Purpose : Adaptive optics scanning light ophthalmoscopes (AOSLOs) incorporating non-confocal light detection at multiple offset aperture positions allow for the visualization of various transparent retinal structures. However, the sequential acquisition of images using non-confocal detectors at multiple offsets substantially increases image acquisition time. By leveraging the recent advances in machine learning and optics as an integrated technology, we propose a novel design for multi-aperture AOSLO, called deep-compressed AOSLO (DCAOSLO), which rapidly samples and reconstructs non-confocal light while simultaneously performing confocal imaging.

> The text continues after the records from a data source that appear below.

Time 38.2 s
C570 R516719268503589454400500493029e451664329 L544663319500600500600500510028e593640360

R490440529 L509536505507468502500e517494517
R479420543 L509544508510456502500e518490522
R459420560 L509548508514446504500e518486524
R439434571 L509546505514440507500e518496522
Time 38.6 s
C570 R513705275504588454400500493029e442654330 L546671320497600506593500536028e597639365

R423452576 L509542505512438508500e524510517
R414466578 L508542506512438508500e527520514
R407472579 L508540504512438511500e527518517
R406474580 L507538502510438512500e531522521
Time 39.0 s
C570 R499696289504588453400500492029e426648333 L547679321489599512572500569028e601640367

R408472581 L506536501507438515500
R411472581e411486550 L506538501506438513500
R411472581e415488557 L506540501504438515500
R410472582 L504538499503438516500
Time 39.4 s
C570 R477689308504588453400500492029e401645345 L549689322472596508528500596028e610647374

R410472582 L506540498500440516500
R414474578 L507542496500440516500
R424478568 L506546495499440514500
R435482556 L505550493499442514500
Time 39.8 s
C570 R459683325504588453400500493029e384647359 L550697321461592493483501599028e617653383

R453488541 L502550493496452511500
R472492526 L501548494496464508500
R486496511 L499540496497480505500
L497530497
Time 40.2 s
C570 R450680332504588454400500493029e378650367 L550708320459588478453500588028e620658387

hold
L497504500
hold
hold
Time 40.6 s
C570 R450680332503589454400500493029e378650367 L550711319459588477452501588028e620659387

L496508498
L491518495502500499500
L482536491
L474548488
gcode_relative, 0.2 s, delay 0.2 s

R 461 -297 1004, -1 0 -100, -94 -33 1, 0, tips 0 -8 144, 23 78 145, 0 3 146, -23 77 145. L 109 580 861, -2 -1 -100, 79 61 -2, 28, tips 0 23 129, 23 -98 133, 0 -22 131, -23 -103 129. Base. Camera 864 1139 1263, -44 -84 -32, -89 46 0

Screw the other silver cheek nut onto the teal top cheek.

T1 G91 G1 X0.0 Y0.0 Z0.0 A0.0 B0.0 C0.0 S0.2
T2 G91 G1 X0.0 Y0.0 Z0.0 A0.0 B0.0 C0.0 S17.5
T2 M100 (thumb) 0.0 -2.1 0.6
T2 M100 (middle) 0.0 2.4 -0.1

Methods : Non-confocal light was compressively sampled by a retinal-conjugate digital micromirror device (DMD) by displaying pseudo-random patterns refreshed at the imaging raster line rate. The pseudo-random DMD patterns were designed to sample a circular area 20 Airy discs in diameter (ADD) divided into 12 sub-apertures. The non-confocal sub-aperture images were then reconstructed using an untrained deep generative convolutional neural network. The proposed approach was validated against the conventional offset aperture (OA) detection by imaging the photoreceptor mosaic of 6 healthy adults (Fig. 1).

Results : DCAOSLO sub-aperture images had better quality than the OA images with similar acquisition time and were comparable to averaged OA images captured with ~96 times higher image acquisition time.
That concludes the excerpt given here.